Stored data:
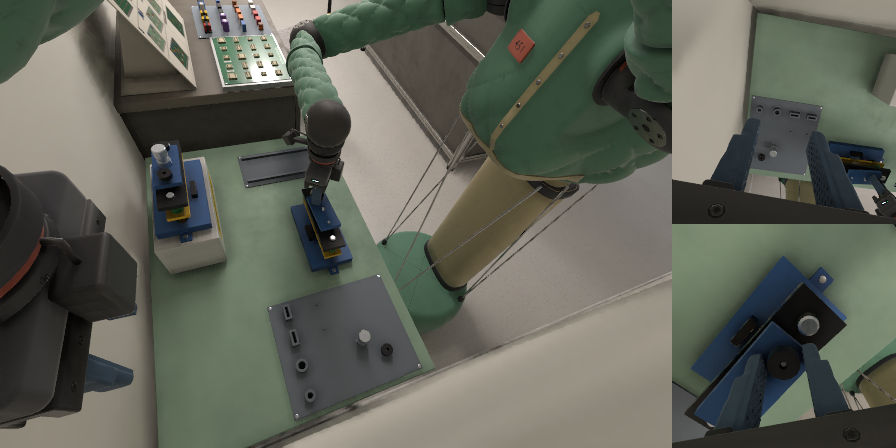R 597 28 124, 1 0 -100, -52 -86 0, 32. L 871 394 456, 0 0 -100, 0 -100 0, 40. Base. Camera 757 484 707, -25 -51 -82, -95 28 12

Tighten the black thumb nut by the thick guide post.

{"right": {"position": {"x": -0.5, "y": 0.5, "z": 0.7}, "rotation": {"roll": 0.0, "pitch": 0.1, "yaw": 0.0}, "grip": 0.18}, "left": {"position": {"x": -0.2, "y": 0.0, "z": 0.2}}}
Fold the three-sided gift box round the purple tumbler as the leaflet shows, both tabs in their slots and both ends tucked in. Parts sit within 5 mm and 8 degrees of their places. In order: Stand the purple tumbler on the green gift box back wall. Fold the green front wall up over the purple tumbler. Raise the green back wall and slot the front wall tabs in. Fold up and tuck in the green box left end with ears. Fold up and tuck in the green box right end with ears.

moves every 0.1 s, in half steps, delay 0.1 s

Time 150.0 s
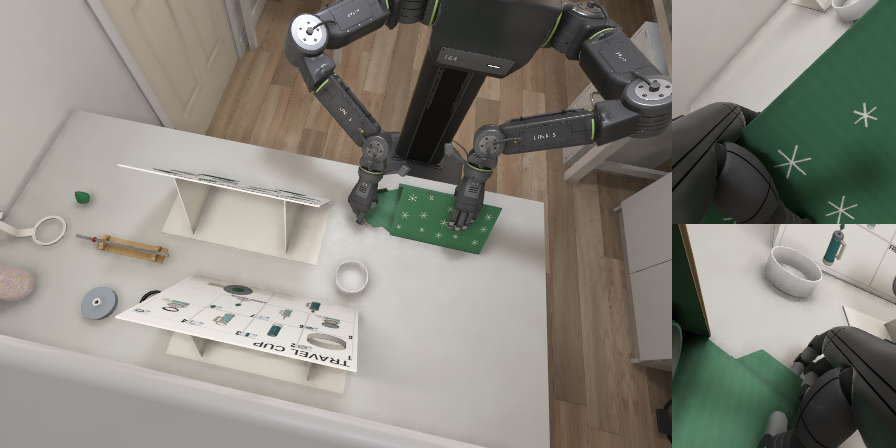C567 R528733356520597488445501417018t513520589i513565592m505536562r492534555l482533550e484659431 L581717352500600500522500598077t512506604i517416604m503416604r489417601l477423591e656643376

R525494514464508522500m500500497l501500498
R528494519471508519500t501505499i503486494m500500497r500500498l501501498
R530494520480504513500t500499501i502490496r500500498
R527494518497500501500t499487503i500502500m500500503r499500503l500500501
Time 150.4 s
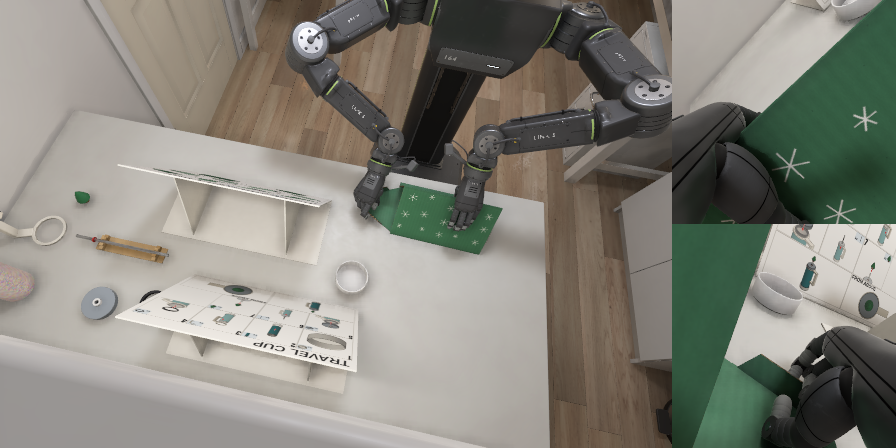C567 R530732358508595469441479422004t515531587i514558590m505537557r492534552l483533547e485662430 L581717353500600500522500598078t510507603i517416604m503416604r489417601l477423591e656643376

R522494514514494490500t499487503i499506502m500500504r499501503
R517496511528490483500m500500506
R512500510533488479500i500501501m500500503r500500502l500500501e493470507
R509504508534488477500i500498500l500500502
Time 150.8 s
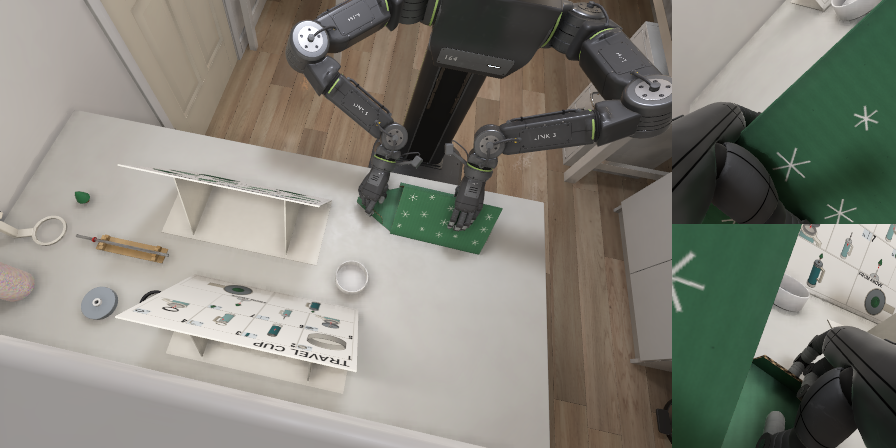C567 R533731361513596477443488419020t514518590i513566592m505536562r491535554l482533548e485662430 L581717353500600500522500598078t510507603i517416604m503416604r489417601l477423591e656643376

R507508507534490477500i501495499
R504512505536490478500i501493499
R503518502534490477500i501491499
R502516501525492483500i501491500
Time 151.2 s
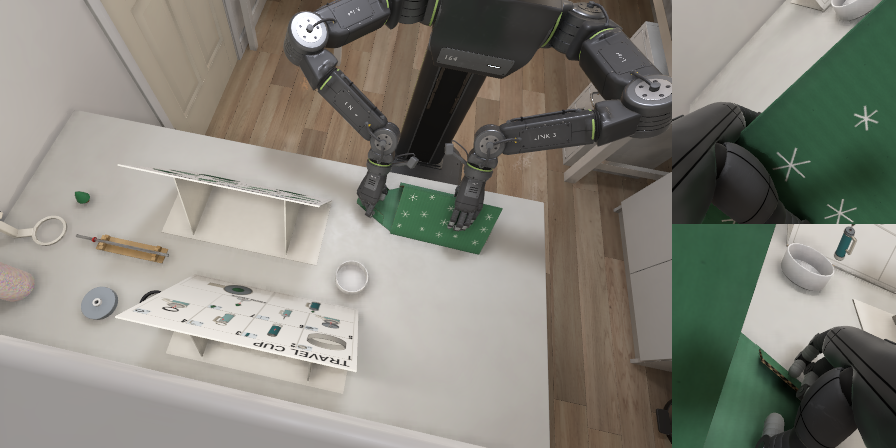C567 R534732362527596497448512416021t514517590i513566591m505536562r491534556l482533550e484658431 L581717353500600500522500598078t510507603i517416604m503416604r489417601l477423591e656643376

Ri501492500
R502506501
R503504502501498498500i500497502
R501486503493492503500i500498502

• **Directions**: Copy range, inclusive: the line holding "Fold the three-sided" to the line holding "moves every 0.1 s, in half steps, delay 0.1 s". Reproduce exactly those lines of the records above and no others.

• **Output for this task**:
Fold the three-sided gift box round the purple tumbler as the leaflet shows, both tabs in their slots and both ends tucked in. Parts sit within 5 mm and 8 degrees of their places. In order: Stand the purple tumbler on the green gift box back wall. Fold the green front wall up over the purple tumbler. Raise the green back wall and slot the front wall tabs in. Fold up and tuck in the green box left end with ears. Fold up and tuck in the green box right end with ears.

moves every 0.1 s, in half steps, delay 0.1 s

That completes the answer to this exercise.